Darn neurodiverse brain.

Anyways, getting back to the topic on hand.  I've had a lot of queer friends over the years, and tend toward being very much in favor of acceptance and normalization and... other words that mean 'bigotry bad' and such.  I'm a millennial, I grew up in a time where queer topics just weren't as taboo as they might have been in the past (Ellen's 'coming out' episode ran when I was in seventh grade, and Will & Grace was on the air during my time in high school), I knew people who were out of the closet by the time I graduated, and my sophomore year in college included someone coming out as the first of many trans* friends I've had over the years.

Even with all that, though, largely because of the media landscape when I came of age, I never really had a solid understanding of just what the struggle for civil rights looked like for queer communities.  You always learn about Dr. Martin Luther King, Jr. when you're in school, and maybe you learn about Cesar Chavez, but that's about it, when it comes to mid-twentieth-century civil rights.  Even with the college history classes I've taken, I never really got a good understanding of exactly what the Stonewall uprising was.  Thanks to the New York Public Library, that particular blank space in my knowledge of history has been filled, at least a bit.

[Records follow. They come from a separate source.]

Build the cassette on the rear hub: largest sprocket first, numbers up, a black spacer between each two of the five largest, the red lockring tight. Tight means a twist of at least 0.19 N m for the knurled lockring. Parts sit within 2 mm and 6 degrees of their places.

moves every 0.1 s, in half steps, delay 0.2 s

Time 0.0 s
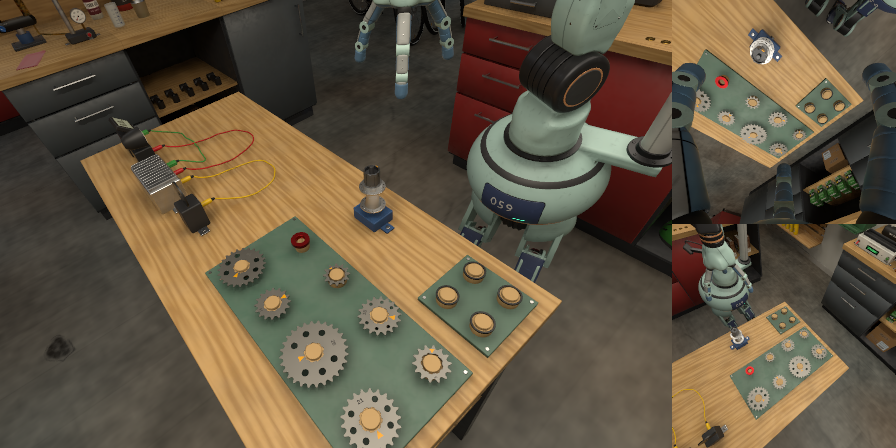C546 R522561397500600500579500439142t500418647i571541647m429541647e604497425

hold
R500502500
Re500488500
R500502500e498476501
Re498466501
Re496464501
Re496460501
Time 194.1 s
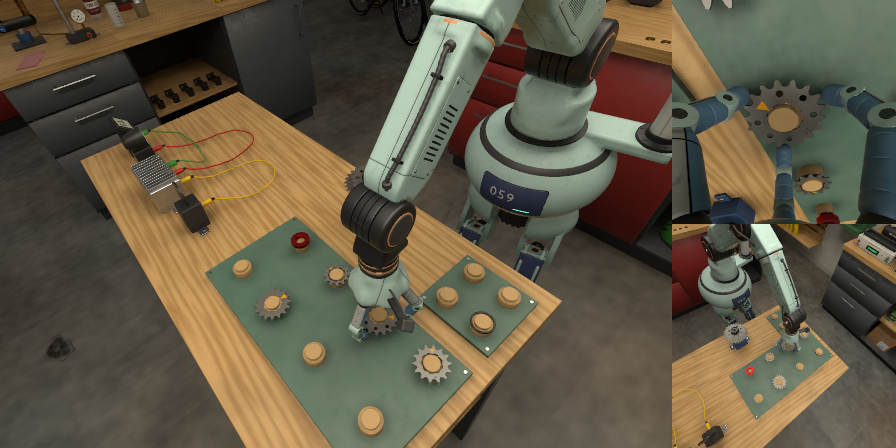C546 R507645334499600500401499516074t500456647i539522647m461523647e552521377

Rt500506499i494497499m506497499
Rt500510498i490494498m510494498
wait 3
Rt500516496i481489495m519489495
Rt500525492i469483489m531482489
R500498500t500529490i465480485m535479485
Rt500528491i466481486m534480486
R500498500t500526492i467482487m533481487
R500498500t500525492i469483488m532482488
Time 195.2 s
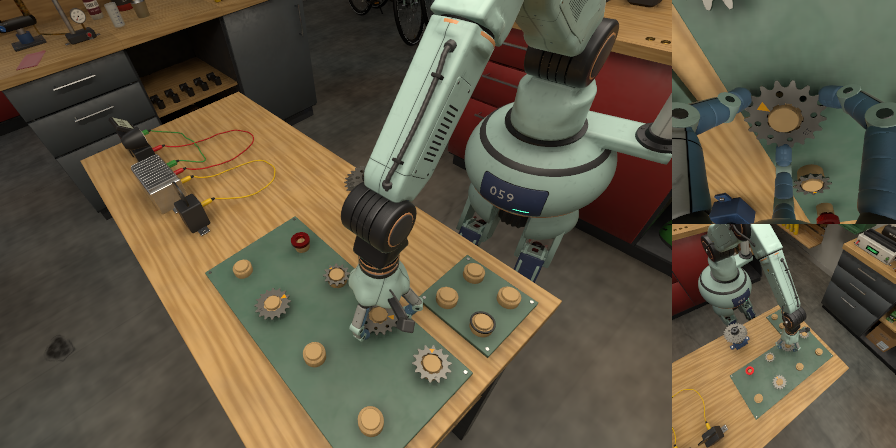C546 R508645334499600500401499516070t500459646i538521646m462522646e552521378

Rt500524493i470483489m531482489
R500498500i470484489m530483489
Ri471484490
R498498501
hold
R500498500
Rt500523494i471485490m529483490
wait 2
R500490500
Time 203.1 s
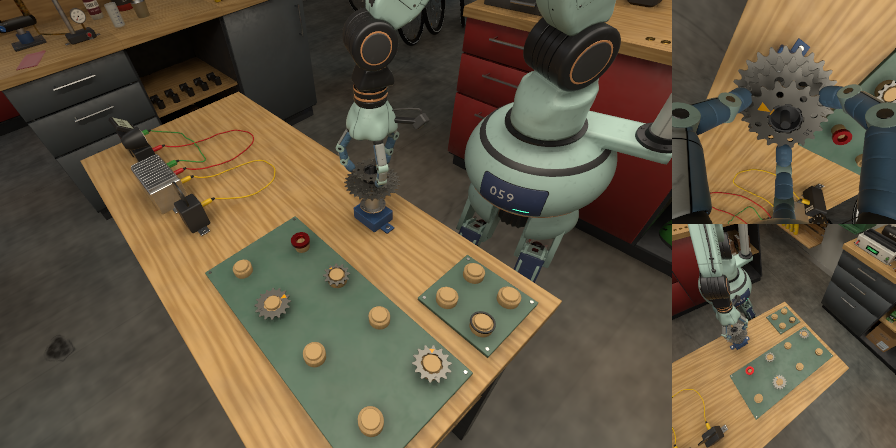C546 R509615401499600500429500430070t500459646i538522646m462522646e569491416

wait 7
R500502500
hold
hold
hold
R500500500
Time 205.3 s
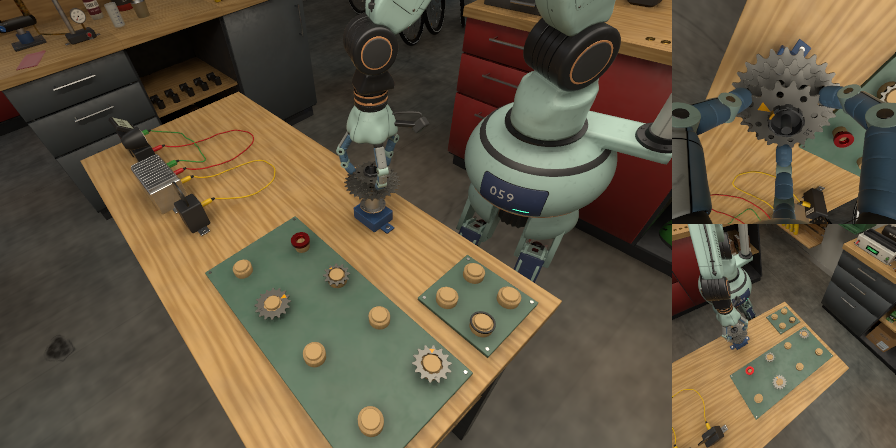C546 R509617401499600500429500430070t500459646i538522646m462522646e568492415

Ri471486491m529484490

The Stonewall Reader, published in honor of the 50th anniversary of the uprising, was very much an eye-opening read for me.  It's separated into three sections, and each provides a number of voices to give a feel for what the general feel of the era was like, in a way that is sort of a cross between an anthology and an oral history.  The first section of the book, "Before Stonewall", is designed to give an idea of what the state of queer rights was like in the 1960s, followed by "During Stonewall" that gives accounts by people who were actually there during the uprising, and "After Stonewall" to go over the civil rights movement that arose in the aftermath, and the changes in the culture through the last decades of the 20th century.

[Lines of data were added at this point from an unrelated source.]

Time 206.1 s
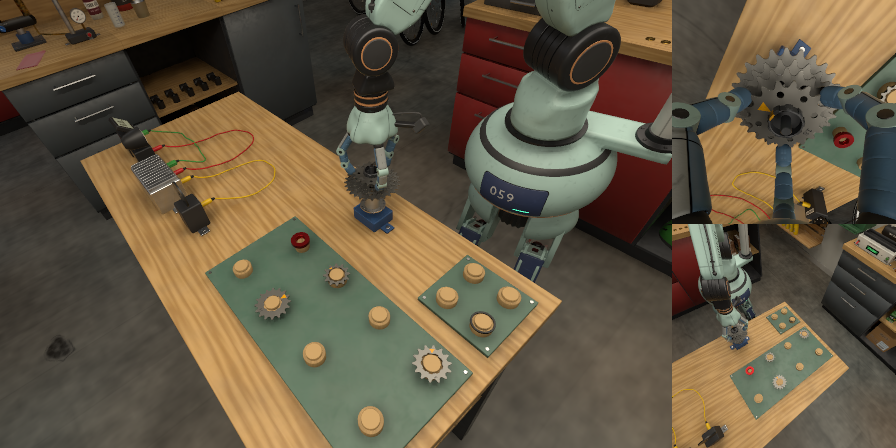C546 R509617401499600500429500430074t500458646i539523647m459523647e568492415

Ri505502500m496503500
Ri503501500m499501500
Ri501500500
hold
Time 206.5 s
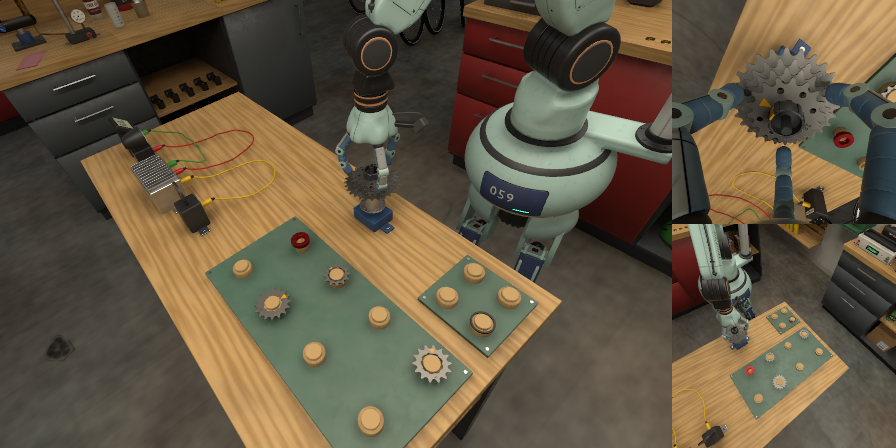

There's a distinct lack of voices on display here for gay white men, but that's somewhat by design; there's a definite intention on display here toward amplifying marginalized voices, so that there ends up being a focus on non-white writers and interviewees, but also a noticeable emphasis on trans* voices.  This was particularly surprising to me; sure, I had always understood Stonewall to have been about the police cracking down on a gay bar, but I had no idea of the specific nature of that gay bar, that it was the only one that would really let the drag queens and transvestites in, that the police crackdowns would go differently for pre- and post-op transsexuals...  And the number of accounts that include a mention of a chorus line stretching across the street and singing and doing Rockette-style dancing in front of a phalanx of riot police?  Amazing.

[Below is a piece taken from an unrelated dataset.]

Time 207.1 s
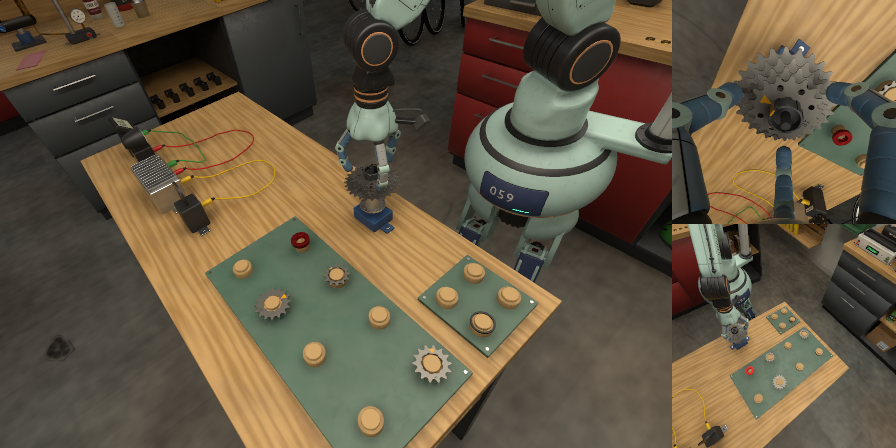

What is rather less amazing, however, is the way that everything kind of changed in the aftermath.  It's easy to look at the news right now and see how trans* rights haven't kept pace with the rest of the queer alphabet soup, and it's kind of obvious why, when you see how they were treated by the movements as a whole.  Several of the interviewees in the "After Stonewall" section are downright bitter about how, after being such a fundamental part of that initial bout of civil disobedience, the trans* community was just kind of pushed aside, always stuck on the sidelines and getting strung along without nearly as much effort put into their rights.  It's honestly infuriating to me.

I'm glad I took the time to read this.  It's one of those important parts of American history that I had somehow never really heard about, and given its relative importance, it feels like it should be better-understood, better taught.  Good on Penguin for publishing this, and amplifying the voices within.